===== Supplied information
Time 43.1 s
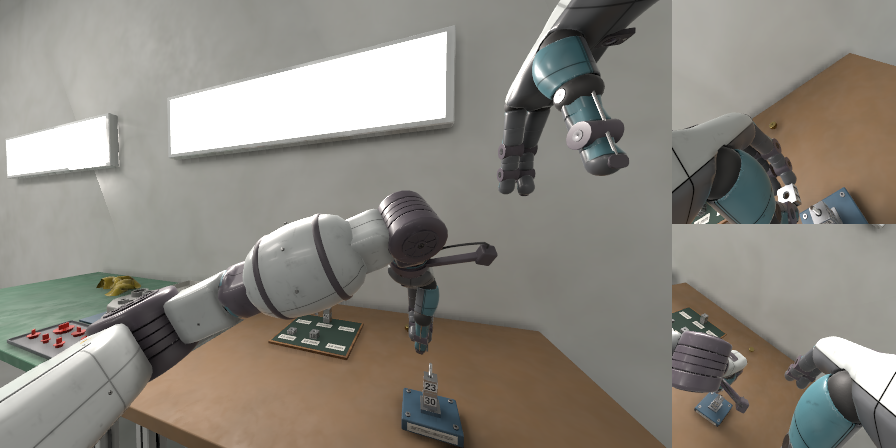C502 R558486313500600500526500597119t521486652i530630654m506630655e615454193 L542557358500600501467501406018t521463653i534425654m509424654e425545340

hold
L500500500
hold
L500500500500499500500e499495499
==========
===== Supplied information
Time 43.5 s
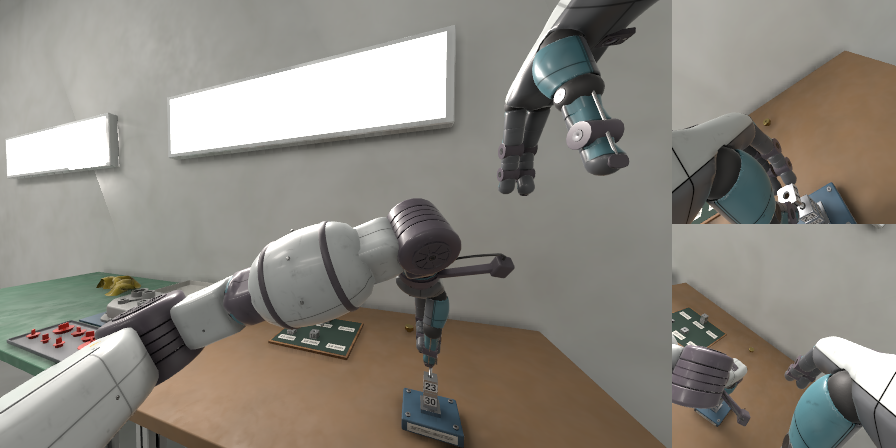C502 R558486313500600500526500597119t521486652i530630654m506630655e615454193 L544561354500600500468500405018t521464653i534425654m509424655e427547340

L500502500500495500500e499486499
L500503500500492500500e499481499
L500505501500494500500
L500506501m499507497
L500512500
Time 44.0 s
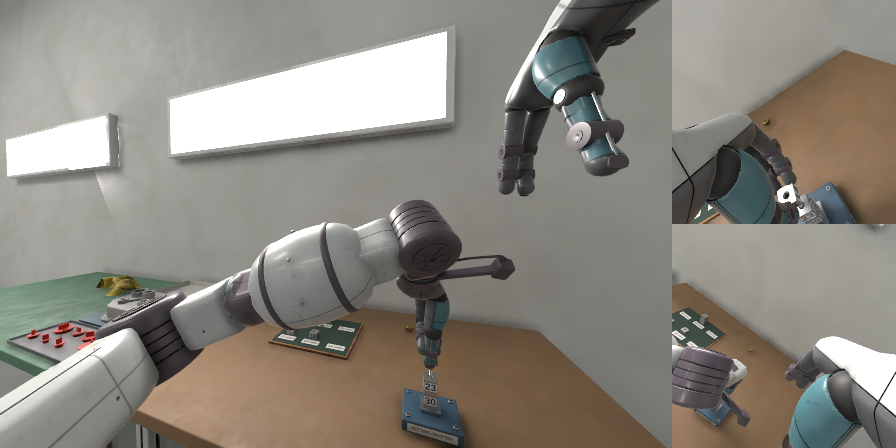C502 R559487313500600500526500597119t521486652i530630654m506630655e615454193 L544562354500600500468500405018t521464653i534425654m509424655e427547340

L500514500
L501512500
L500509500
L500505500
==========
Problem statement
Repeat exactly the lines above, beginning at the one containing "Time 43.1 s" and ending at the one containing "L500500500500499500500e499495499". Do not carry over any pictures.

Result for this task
Time 43.1 s
C502 R558486313500600500526500597119t521486652i530630654m506630655e615454193 L542557358500600501467501406018t521463653i534425654m509424654e425545340

hold
L500500500
hold
L500500500500499500500e499495499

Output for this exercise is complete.